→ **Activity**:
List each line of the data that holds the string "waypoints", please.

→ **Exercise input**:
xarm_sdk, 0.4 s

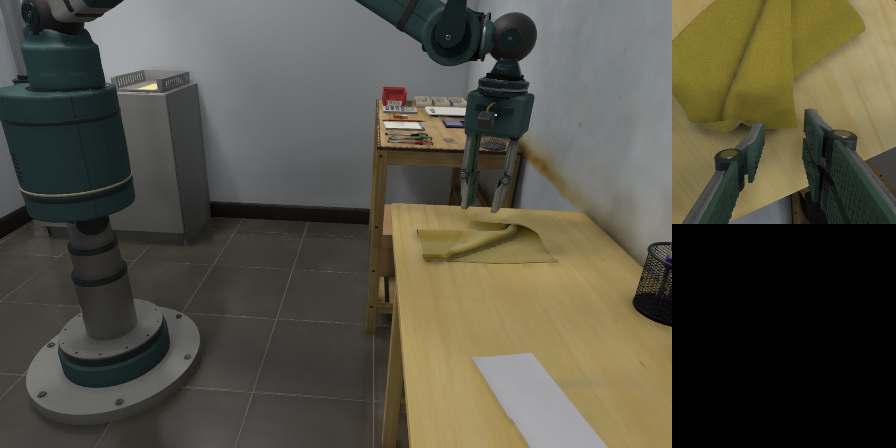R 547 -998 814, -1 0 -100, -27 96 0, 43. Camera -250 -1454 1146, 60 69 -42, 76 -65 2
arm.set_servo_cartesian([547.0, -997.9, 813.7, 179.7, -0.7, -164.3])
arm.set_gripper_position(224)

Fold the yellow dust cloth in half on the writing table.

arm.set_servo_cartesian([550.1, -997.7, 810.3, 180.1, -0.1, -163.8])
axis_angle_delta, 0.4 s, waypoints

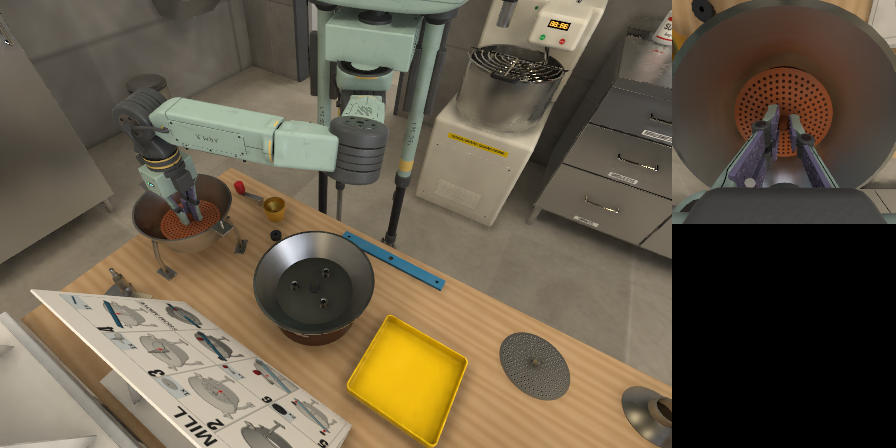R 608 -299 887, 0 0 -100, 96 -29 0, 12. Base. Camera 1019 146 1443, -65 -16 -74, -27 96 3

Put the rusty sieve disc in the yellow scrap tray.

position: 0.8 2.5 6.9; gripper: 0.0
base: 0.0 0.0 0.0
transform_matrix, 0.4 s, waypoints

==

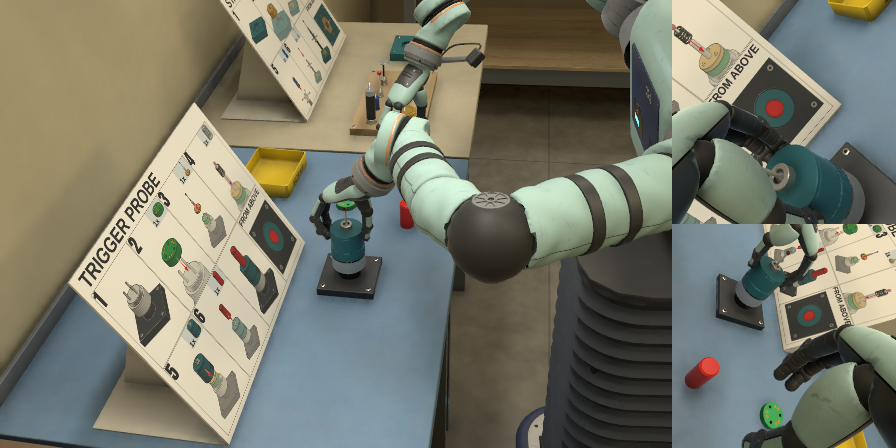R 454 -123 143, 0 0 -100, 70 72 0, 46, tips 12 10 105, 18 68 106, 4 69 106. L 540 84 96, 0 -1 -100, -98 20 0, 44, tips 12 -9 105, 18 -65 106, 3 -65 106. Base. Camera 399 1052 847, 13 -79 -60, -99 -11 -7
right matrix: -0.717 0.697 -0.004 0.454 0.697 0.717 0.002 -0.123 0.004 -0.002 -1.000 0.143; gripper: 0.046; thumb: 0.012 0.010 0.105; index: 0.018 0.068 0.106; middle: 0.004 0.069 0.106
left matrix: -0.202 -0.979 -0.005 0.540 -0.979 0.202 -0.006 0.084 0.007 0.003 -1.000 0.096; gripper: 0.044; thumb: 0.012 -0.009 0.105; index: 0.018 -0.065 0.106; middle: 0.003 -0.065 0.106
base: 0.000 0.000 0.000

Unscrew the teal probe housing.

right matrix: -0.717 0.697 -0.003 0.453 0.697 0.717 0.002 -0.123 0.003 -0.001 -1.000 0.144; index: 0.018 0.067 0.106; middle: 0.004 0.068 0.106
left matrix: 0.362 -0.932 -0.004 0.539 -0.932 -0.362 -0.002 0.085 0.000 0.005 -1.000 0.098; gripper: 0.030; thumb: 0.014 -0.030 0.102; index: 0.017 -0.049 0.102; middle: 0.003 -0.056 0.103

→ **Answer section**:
axis_angle_delta, 0.4 s, waypoints
transform_matrix, 0.4 s, waypoints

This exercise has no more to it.